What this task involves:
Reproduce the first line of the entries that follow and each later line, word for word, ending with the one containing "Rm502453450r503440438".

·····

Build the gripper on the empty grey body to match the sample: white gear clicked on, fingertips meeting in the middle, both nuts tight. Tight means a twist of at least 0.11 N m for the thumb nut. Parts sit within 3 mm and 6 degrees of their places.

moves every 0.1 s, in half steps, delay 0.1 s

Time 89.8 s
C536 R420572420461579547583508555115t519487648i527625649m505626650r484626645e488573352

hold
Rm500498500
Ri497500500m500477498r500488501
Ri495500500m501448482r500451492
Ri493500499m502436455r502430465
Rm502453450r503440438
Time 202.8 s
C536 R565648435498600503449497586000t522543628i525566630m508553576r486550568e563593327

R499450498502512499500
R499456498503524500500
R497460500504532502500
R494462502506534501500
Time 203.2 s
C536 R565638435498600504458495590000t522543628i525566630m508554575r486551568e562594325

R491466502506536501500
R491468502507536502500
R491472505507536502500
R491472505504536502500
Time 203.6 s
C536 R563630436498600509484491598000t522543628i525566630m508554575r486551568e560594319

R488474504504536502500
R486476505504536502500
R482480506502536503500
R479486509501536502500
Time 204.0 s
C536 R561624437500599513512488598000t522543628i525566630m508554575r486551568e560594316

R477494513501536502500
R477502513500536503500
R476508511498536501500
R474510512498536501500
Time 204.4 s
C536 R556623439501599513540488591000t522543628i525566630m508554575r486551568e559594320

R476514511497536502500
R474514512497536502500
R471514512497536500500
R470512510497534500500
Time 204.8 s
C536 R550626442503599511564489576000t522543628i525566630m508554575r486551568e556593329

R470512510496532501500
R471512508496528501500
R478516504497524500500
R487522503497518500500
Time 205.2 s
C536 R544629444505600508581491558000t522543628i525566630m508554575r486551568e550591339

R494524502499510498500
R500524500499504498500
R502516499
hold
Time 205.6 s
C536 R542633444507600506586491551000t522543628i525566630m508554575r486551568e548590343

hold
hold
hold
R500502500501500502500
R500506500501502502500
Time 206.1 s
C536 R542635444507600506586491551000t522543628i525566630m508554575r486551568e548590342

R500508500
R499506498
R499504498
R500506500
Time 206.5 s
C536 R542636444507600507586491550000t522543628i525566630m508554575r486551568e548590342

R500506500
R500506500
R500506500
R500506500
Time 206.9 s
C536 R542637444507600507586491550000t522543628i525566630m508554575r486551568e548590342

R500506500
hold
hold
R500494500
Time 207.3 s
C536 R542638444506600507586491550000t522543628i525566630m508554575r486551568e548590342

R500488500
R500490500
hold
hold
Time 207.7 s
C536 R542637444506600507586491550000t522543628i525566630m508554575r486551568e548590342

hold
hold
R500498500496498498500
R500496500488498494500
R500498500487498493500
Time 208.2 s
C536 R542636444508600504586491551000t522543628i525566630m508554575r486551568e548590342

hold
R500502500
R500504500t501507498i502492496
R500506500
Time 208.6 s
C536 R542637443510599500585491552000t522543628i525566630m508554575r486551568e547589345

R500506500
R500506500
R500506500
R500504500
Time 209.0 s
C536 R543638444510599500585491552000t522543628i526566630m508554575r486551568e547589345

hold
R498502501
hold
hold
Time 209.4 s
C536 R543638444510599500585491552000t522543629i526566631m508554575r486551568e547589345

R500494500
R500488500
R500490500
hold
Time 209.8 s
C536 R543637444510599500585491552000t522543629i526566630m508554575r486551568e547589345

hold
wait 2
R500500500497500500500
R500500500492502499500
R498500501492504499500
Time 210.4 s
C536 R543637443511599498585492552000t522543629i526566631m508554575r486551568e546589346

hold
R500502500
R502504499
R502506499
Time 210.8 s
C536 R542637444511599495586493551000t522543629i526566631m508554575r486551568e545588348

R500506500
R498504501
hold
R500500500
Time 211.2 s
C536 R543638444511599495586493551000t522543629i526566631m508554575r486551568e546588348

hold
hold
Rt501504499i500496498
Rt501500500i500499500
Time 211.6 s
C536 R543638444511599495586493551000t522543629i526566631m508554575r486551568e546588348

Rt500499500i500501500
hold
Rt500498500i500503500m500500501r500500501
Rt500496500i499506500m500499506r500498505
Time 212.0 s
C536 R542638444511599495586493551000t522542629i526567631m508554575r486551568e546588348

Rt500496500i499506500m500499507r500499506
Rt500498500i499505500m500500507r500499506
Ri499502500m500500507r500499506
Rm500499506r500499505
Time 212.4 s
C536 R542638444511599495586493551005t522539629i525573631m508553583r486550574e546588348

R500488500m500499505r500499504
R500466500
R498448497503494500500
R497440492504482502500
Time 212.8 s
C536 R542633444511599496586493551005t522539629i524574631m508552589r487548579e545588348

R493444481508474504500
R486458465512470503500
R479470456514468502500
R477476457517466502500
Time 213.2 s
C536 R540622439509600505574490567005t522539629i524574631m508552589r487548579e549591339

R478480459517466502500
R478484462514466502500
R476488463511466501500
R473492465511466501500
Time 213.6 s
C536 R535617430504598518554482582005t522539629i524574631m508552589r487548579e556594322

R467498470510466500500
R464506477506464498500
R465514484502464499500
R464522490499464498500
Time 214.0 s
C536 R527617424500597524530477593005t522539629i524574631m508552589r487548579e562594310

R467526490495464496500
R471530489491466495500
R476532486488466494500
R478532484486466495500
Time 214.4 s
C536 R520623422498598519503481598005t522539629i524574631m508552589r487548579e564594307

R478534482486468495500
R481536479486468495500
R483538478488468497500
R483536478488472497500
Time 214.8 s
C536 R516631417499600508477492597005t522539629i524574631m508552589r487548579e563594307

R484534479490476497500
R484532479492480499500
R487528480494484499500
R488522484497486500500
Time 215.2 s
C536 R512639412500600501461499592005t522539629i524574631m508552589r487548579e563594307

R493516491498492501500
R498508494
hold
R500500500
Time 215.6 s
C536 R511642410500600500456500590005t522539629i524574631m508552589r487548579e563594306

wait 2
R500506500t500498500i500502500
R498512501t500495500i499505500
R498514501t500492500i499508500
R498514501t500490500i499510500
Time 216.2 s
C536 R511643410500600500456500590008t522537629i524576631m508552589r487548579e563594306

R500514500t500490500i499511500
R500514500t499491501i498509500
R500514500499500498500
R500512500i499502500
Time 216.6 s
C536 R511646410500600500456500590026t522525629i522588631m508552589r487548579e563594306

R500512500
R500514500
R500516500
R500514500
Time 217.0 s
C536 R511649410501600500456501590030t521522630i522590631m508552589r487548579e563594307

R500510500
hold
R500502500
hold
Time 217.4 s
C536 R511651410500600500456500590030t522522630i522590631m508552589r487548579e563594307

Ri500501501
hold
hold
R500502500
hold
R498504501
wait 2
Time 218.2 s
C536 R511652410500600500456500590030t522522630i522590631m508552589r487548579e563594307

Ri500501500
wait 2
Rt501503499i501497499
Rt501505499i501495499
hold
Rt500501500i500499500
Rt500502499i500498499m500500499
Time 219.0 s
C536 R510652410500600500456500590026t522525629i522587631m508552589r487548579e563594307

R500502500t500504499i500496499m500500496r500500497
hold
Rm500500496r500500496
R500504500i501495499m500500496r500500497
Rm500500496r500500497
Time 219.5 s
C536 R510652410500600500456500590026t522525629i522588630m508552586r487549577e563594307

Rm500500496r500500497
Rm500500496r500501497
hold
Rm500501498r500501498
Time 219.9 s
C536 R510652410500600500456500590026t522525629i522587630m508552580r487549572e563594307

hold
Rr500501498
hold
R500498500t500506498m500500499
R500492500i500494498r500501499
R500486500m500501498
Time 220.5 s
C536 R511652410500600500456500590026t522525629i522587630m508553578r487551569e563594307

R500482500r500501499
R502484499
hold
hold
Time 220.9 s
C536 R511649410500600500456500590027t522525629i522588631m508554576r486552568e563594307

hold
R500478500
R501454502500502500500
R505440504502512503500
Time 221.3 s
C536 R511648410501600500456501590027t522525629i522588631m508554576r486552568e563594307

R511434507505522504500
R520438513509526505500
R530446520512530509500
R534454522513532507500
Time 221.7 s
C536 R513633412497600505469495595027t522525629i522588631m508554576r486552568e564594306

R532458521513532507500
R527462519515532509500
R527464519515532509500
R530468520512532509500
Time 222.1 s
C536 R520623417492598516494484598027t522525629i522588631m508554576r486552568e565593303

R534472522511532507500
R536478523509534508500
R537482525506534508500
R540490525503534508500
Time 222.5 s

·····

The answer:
Build the gripper on the empty grey body to match the sample: white gear clicked on, fingertips meeting in the middle, both nuts tight. Tight means a twist of at least 0.11 N m for the thumb nut. Parts sit within 3 mm and 6 degrees of their places.

moves every 0.1 s, in half steps, delay 0.1 s

Time 89.8 s
C536 R420572420461579547583508555115t519487648i527625649m505626650r484626645e488573352

hold
Rm500498500
Ri497500500m500477498r500488501
Ri495500500m501448482r500451492
Ri493500499m502436455r502430465
Rm502453450r503440438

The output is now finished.